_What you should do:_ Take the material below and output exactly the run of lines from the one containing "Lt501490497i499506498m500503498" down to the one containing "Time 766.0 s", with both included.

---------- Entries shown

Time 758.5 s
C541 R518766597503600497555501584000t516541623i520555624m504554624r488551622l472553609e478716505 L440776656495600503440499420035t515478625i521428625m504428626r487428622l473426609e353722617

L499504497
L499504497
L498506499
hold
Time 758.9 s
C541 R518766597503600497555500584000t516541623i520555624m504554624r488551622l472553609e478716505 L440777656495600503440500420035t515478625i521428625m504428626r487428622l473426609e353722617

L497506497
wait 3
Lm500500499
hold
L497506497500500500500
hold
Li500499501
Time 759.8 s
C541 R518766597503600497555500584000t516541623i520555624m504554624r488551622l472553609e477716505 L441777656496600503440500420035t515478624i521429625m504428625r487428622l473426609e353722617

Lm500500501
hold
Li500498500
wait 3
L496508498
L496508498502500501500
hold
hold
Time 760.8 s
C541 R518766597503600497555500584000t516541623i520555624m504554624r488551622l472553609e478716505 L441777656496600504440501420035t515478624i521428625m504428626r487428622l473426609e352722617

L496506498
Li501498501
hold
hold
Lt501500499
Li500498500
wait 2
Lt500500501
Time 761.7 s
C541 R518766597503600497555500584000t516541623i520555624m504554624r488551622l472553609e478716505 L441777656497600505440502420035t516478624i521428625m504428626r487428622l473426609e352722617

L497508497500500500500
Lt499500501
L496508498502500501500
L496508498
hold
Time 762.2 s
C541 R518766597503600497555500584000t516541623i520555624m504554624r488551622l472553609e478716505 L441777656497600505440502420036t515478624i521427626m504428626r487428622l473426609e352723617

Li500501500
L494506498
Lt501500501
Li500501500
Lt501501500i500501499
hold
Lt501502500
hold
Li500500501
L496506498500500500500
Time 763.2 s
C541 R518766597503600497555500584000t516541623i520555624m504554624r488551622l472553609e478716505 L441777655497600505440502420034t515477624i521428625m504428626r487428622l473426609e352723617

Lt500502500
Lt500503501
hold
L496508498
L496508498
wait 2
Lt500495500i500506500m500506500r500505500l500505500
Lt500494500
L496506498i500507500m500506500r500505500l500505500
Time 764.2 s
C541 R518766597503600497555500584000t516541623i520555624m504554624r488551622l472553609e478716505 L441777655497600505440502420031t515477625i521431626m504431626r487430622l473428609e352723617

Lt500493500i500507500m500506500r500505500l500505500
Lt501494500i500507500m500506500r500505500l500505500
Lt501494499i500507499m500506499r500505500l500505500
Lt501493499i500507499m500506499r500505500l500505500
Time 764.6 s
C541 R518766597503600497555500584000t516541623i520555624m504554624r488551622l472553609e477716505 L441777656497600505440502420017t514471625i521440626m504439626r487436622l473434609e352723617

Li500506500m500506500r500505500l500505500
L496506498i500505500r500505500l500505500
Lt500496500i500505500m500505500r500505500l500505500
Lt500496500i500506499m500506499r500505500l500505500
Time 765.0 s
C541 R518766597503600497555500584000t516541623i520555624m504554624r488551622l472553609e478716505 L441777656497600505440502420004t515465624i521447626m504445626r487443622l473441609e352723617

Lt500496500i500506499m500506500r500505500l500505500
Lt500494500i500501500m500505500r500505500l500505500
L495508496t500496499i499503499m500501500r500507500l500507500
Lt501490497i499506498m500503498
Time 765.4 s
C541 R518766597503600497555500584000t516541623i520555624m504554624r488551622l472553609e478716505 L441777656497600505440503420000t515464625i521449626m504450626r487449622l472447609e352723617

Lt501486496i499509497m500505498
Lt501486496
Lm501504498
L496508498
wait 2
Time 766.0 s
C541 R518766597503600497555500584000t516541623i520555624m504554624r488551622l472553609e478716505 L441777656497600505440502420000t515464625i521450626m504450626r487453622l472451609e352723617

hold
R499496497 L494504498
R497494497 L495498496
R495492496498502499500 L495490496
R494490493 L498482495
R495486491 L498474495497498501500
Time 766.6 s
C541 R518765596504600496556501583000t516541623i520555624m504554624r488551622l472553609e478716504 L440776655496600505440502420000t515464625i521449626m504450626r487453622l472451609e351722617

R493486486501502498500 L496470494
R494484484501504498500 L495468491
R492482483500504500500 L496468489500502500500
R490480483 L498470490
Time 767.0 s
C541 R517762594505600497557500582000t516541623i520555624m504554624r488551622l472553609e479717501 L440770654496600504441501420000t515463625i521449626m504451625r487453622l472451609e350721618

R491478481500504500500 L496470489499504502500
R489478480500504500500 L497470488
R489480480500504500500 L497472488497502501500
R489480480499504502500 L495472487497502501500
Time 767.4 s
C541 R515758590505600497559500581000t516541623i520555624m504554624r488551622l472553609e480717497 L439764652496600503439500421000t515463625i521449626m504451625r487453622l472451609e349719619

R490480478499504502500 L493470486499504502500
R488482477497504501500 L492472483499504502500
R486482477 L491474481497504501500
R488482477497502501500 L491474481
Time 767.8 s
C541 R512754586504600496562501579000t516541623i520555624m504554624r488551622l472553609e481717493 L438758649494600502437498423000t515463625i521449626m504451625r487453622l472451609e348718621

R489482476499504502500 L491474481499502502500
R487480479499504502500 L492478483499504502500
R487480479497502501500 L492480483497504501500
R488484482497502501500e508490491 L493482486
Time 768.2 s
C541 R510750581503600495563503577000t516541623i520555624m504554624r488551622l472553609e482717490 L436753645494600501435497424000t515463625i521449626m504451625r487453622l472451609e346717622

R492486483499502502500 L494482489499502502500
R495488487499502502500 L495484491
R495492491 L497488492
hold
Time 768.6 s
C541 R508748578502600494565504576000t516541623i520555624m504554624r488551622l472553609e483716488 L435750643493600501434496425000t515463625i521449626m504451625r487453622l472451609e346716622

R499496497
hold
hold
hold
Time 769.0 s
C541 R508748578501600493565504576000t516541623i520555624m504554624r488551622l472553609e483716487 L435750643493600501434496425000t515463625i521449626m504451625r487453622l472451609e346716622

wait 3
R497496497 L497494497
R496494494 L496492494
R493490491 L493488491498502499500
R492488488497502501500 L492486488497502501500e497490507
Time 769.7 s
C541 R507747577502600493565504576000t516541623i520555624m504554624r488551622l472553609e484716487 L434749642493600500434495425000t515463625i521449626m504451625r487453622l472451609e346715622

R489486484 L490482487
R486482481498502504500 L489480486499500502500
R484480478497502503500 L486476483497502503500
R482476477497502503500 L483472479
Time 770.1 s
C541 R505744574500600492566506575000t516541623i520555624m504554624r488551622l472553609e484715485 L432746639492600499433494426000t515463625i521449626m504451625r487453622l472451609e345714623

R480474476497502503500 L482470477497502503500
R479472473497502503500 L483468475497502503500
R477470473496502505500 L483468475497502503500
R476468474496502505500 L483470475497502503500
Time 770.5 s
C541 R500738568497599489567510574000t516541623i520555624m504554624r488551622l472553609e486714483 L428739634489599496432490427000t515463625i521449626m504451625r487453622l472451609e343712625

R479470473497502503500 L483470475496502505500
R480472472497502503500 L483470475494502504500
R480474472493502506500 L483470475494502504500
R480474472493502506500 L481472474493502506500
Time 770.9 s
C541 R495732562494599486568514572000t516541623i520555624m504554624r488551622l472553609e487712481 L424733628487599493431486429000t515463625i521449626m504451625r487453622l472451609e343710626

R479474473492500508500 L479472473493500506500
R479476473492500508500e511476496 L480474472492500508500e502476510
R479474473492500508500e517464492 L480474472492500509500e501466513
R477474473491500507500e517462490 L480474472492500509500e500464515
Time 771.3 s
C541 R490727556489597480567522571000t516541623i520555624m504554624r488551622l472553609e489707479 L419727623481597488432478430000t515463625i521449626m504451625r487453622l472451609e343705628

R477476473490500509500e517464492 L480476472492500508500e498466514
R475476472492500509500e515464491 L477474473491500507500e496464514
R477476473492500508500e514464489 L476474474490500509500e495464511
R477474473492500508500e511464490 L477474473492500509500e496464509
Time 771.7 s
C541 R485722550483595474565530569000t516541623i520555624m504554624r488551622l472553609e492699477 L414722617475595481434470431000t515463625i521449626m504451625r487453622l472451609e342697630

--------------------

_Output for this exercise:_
Lt501490497i499506498m500503498
Time 765.4 s
C541 R518766597503600497555500584000t516541623i520555624m504554624r488551622l472553609e478716505 L441777656497600505440503420000t515464625i521449626m504450626r487449622l472447609e352723617

Lt501486496i499509497m500505498
Lt501486496
Lm501504498
L496508498
wait 2
Time 766.0 s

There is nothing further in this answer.